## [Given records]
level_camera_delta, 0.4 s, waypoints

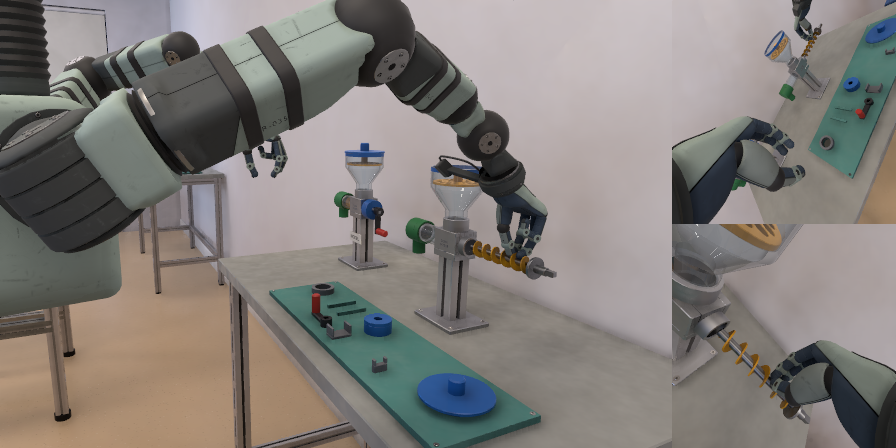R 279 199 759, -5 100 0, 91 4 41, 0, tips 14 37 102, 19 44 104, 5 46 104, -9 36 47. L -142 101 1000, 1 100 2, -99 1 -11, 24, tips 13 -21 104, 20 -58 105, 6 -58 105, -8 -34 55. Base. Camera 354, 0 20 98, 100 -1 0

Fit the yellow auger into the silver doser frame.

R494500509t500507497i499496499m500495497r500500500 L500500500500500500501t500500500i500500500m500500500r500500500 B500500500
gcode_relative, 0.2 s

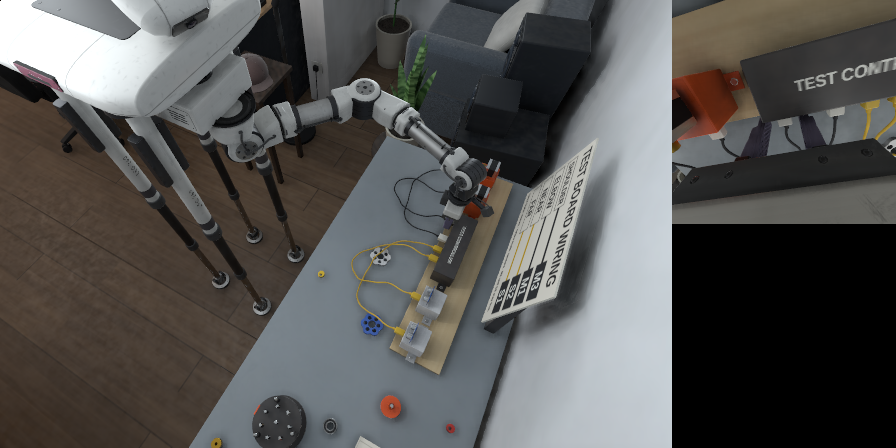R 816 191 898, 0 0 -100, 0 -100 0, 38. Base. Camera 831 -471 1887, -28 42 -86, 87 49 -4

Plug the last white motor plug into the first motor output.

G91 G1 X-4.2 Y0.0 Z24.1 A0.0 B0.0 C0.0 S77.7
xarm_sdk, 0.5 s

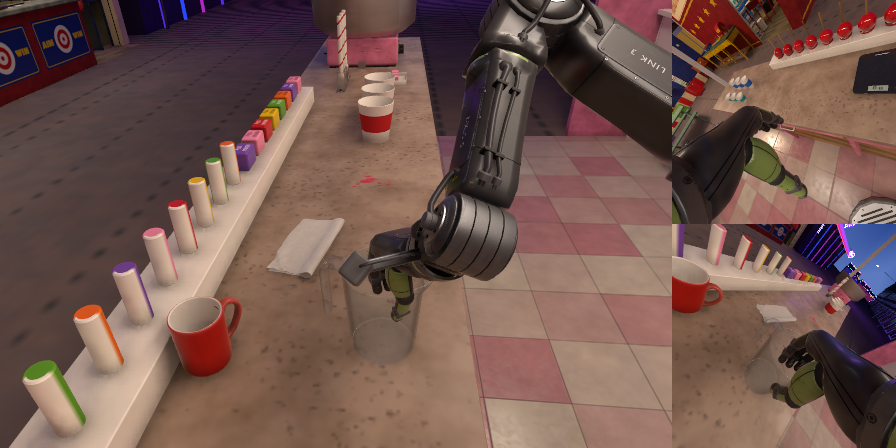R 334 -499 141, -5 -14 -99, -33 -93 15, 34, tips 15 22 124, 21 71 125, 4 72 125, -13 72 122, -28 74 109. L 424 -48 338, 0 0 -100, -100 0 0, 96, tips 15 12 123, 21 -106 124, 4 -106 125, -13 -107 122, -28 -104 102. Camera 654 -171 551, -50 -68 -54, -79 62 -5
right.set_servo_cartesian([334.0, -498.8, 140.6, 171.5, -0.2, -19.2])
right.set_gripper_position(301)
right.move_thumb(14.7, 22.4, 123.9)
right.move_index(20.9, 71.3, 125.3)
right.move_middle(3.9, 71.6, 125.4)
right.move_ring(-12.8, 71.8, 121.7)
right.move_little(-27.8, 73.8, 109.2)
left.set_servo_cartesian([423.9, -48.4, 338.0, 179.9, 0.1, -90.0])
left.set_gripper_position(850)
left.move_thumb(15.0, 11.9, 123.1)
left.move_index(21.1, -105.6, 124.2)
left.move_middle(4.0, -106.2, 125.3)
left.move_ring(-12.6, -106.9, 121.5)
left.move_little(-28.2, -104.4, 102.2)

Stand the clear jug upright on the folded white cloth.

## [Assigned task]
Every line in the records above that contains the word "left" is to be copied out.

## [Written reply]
left.set_servo_cartesian([423.9, -48.4, 338.0, 179.9, 0.1, -90.0])
left.set_gripper_position(850)
left.move_thumb(15.0, 11.9, 123.1)
left.move_index(21.1, -105.6, 124.2)
left.move_middle(4.0, -106.2, 125.3)
left.move_ring(-12.6, -106.9, 121.5)
left.move_little(-28.2, -104.4, 102.2)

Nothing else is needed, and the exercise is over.